In traditional pubs of the United Kingdom, however, a beer engine is frequently the mechanism of choice for filling pint glasses. Casks are stored in cellars, which maintain a fairly uniform temperature of 50–55°F (10–13°C), but customers tend to prefer the somewhat warmer climes of the ground-level pub itself. Therefore, some means of moving beer from the downstairs cask to the upstairs bar are in order.
The beer engine supplies said means. Unlike most modern systems, which rely on top pressure carbon dioxide to push beer through a dip tube, out of the keg, through a beverage line, and into a faucet, beer engines instead make use of the suction generated from a hand pump to pull beer from the cask and into the customer’s glass. These are the swan-necked faucets that you see in the most traditional of English pubs.
Depending upon the geographical location of your particular pub, the beer engine may include a sparkler, which is a kind of restrictor plate that forces carbon dioxide out of solution as beer is pumped into the nonic pint. Customers in southern parts of England maintain that a sparkler destroys much of what makes a proper pint worth fussing over, while those farther north, notably in Yorkshire, insist that the sparkler promotes smoothness and drinkability. Ultimately, it’s a matter of personal preference and, to some degree, beer style.
Cask-Conditioned Ale: A Traditional Pint with a Future
Until the mid-1970s, it appeared as if cask-conditioned ale in the United Kingdom might be replaced by industrial, mass-produced lagers. It took the grassroots efforts of groups such as CAMRA to rekindle support for traditional methods and serving styles, not unlike the craft-beer movement in the United States that emerged around the same time.

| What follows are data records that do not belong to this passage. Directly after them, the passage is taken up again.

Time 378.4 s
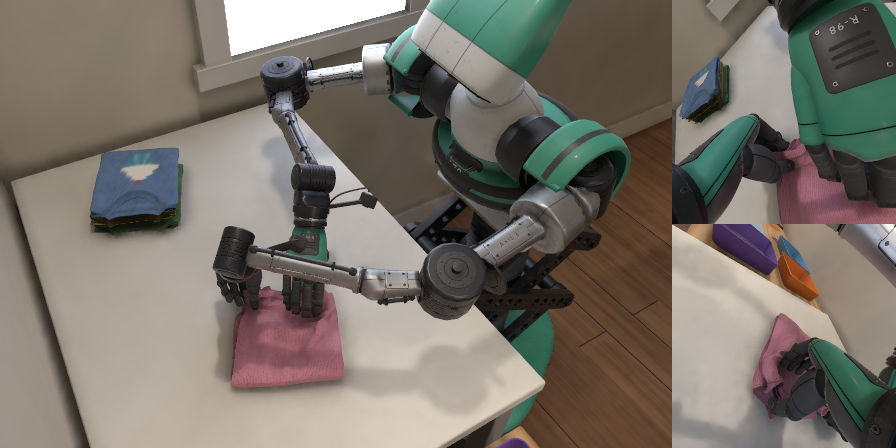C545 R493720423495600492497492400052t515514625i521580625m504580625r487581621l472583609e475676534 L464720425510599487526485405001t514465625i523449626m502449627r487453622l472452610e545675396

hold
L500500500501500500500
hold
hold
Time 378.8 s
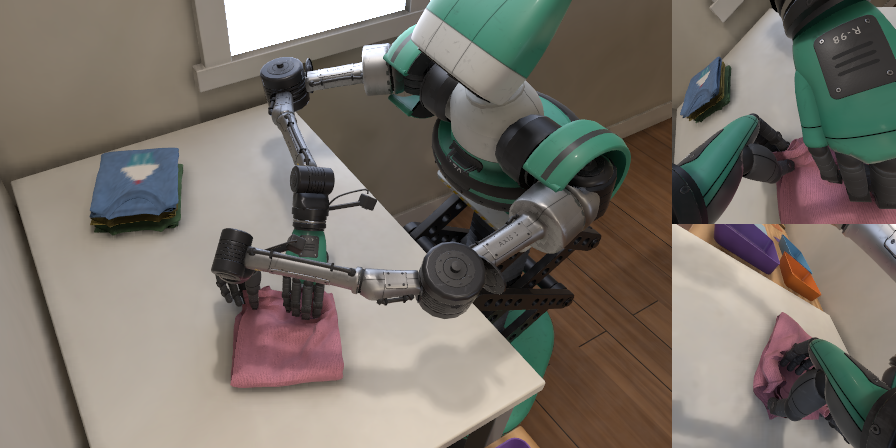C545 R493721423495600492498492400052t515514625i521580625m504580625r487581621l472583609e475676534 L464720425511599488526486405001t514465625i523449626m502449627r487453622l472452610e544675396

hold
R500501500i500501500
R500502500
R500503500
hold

A few enlightened pubs in the United States and Canada have taken the time to create an authentic cask-ale experience and maintain traditional cellarmanship practices. In many cases, however, it pays to be skeptical. A typical Firkin Friday may consist simply of a brewer’s normal beer that has been racked into a cask, left on top of the bar, and “dry hopped” with any range of additives, from vanilla beans or cacao nibs to mushrooms or chile peppers. In some cases, the beer is dry hopped with actual hops, an occasion that is cause for celebration, indeed.

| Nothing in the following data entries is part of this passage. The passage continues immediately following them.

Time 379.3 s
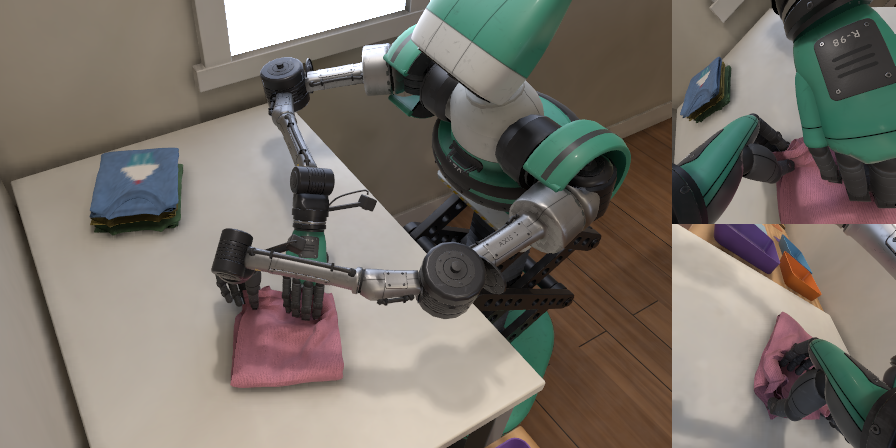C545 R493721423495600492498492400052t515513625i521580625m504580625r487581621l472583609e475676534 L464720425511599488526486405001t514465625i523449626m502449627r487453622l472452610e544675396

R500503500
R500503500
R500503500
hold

Ultimately, there’s nothing inherently right or wrong with choosing to serve beer one way or another. Instead, it’s about selecting a method that best enhances the qualities of the beer itself and, most importantly, the drinker’s experience thereof. A mild ale may very well seem lifeless and uninspired served at 38°F (3°C) with the same effervescence as a Czech Pilsner. But the very same beer, dispensed with just over 1 volume of carbon dioxide at 55°F (13°C) will seem fuller in body and richer on the palate.
If you’ve yet to taste truly authentic cask-conditioned ale, then I urge you to seek it out at your earliest opportunity. Real ale is to industrial beer as fresh homemade bread is to a shrink-wrapped, sliced white loaf: different experiences altogether.
Oh, and as for ullage, that’s just the term for the last bit of unsellable, sediment-rich beer that remains in the cask. But, because it’s British, it automatically sounds more refined, don’t you think?